Simon McQuoid, regista di Mortal Kombat II, si trova immerso in un vuoto blu durante una pausa a Los Angeles. Preferisce così: l’ambiente azzurro che lo circonda ricrea, infatti, il Blue Portal, uno dei segreti più celebri del primo Mortal Kombat II per Sega Genesis.
«Uno degli obiettivi principali era portare le arene dei primi giochi, come Il Pit — dove combattono Sonja e Sindel — o il Blue Portal, su una scala cinematografica imponente», afferma McQuoid.
Le ambientazioni di cui parla il regista, così come i personaggi interpretati da Jessica McNamee (Sonja) e Ana Thu Nguyen (Sindel), sono state progettate per richiamare lo stile dei primi Mortal Kombat, quando i videogiochi erano ancora legati a cabinati arcade e cartucce considerate pericolose da molti genitori. Questa aura di trasgressione rendeva ancora più affascinanti elementi come le sei punte aguzze de Il Pit.
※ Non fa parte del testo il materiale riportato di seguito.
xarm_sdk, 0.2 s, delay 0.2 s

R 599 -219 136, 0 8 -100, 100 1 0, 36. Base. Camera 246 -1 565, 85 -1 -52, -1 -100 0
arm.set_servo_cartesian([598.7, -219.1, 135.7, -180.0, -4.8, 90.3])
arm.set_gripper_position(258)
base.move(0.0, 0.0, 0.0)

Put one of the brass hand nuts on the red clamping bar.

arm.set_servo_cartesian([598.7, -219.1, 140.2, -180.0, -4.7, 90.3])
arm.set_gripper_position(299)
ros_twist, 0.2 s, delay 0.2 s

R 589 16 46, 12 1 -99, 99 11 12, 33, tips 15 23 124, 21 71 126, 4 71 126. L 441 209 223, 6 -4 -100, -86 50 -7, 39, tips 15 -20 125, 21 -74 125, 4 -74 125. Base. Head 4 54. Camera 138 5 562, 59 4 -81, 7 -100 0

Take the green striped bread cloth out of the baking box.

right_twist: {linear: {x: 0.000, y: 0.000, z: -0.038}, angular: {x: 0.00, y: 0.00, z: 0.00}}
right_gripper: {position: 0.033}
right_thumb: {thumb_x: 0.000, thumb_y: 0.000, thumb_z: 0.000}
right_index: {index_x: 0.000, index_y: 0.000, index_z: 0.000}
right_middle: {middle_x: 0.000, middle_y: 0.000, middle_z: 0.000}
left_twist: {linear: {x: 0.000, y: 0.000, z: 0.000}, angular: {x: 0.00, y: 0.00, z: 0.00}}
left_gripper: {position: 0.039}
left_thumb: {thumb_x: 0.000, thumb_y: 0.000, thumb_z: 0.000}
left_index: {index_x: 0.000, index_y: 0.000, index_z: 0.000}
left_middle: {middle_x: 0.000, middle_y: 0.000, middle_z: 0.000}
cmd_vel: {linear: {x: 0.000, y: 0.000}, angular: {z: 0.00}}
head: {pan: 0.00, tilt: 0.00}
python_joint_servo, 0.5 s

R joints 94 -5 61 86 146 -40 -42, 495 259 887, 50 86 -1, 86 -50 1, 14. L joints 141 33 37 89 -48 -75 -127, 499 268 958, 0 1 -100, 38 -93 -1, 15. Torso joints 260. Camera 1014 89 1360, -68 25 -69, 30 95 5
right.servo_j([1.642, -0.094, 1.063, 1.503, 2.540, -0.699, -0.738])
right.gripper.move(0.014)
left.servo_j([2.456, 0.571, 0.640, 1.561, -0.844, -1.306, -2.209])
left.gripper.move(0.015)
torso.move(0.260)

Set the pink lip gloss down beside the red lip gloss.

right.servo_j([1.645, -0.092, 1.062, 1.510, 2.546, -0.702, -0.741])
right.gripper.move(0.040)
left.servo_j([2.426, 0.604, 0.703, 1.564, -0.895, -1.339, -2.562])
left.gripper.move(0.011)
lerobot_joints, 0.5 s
«Trasformare un’arena in un bunker di otto o sedici bit, con punte arrugginite, in una versione reale e imponente, permette di restituire priorità ai personaggi e alle loro storie», spiega McQuoid. «Questo significa molto per i fan».
Rendere il film il più fedele possibile ai giochi originali è stata una priorità per McQuoid, che ha dichiarato a Den of Geek di voler realizzare un lungometraggio che «sembri una versione estesa della scena d’apertura del primo film».
Questa scelta si riflette anche nel Blue Portal: «Nell’originale era solo una spirale. Ho pensato: come possiamo renderlo ancora più bello? Volevo che avesse eleganza, ma anche una scala e una bellezza straordinarie».
Una bellezza che, tuttavia, stride con il rischio di finire su una sega circolare pronta a squarciare il corpo di un combattente. Del resto, in Mortal Kombat, la grazia e la potenza vanno di pari passo con la violenza.
Mortal Kombat II arriva nelle sale italiane l’8 maggio.